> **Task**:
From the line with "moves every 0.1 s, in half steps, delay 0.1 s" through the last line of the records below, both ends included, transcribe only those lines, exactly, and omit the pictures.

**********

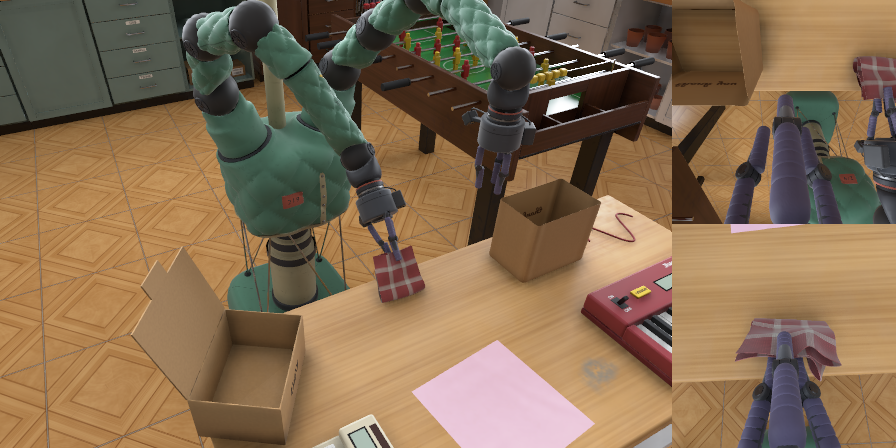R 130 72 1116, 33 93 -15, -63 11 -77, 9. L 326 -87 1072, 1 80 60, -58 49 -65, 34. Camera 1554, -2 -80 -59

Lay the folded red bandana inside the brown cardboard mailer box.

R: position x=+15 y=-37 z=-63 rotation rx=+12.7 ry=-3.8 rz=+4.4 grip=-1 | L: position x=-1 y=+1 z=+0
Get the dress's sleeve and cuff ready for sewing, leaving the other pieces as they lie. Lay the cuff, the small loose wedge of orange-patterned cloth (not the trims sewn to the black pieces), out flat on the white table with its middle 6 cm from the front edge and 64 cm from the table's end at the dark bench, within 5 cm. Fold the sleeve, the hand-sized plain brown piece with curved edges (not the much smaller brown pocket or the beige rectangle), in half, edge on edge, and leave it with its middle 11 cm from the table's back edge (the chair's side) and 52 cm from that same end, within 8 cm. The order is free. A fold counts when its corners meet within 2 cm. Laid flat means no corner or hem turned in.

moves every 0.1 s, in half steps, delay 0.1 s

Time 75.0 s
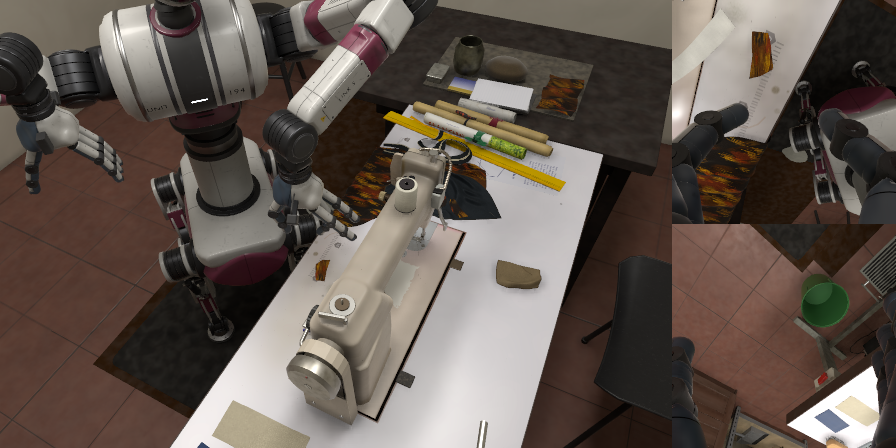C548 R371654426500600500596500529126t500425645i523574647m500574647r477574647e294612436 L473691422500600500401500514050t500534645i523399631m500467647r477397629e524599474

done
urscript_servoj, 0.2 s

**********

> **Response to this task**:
moves every 0.1 s, in half steps, delay 0.1 s

Time 75.0 s
C548 R371654426500600500596500529126t500425645i523574647m500574647r477574647e294612436 L473691422500600500401500514050t500534645i523399631m500467647r477397629e524599474

done
urscript_servoj, 0.2 s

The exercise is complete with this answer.